Valtonera (Βαλτόνερα; before 1928: Κάτω Νεβόλιανη – Kato Nevoliani) is a small village in the region of Florina, northern Greece. According to the 2021 Greek census the village had 172 inhabitants. The village is located in the small plain of the municipality of Amyntaio.

== Demographics ==
The 1920 Greek census recorded 171 people in the village, and 171 inhabitants (33 families) were Muslim in 1923. Following the Greek–Turkish population exchange, Greek refugee families in Kato Nevoliani were from the Caucasus (54) in 1926. The 1928 Greek census recorded 219 village inhabitants. In 1928, the refugee families numbered 54 (168 people).

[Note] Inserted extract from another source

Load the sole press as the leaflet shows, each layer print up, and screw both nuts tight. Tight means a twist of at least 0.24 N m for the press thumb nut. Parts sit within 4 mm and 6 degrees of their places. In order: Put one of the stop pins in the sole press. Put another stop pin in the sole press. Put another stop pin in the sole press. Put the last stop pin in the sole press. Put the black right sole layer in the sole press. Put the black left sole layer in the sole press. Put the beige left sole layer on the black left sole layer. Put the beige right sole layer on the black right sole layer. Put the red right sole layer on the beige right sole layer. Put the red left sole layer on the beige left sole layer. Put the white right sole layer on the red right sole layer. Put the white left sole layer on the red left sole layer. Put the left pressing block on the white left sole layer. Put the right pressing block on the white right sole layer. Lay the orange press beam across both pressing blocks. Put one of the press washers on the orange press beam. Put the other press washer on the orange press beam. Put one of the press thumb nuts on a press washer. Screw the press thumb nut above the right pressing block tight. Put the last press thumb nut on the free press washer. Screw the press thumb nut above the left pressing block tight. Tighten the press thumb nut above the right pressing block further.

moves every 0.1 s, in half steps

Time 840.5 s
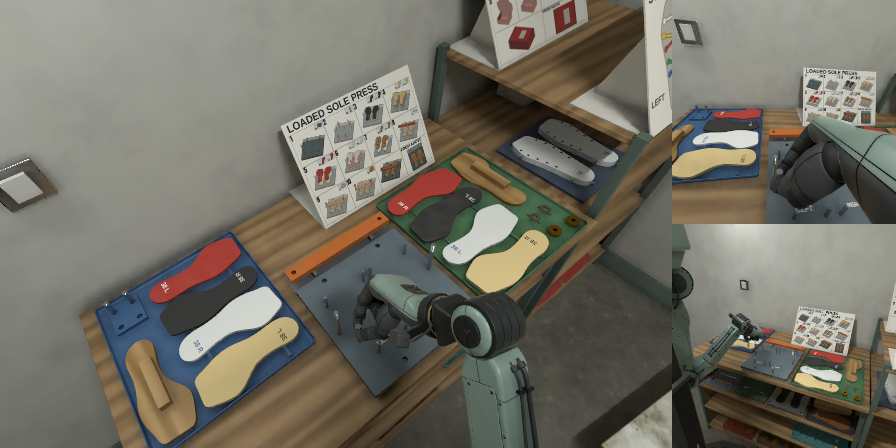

Valtonera had 358 inhabitants in 1981. In fieldwork done by anthropologist Riki Van Boeschoten in late 1993, Valtonera was populated by a Greek population descended from Anatolian Greek refugees who arrived during the population exchange, Slavophones and Aromanians. Pontic Greek was spoken in the village by people over 30 in public and private settings. Children understood the language, but mostly did not use it.

==Culture==
The Association «Proodos» (Progress) was founded by the residents of the village in 1981, while the sports club «Thyella» (Storm) is based in the village. The church of the village which holds an annual festival on 21 May is dedicated to Saints Constantine and Helena.

In 2003 Dimitra Koutsouridou of Valtonera entered the Guinness World Records, gathering a total of 8,514 pencil sharpeners, which are located and exhibited at the Elementary School of the village.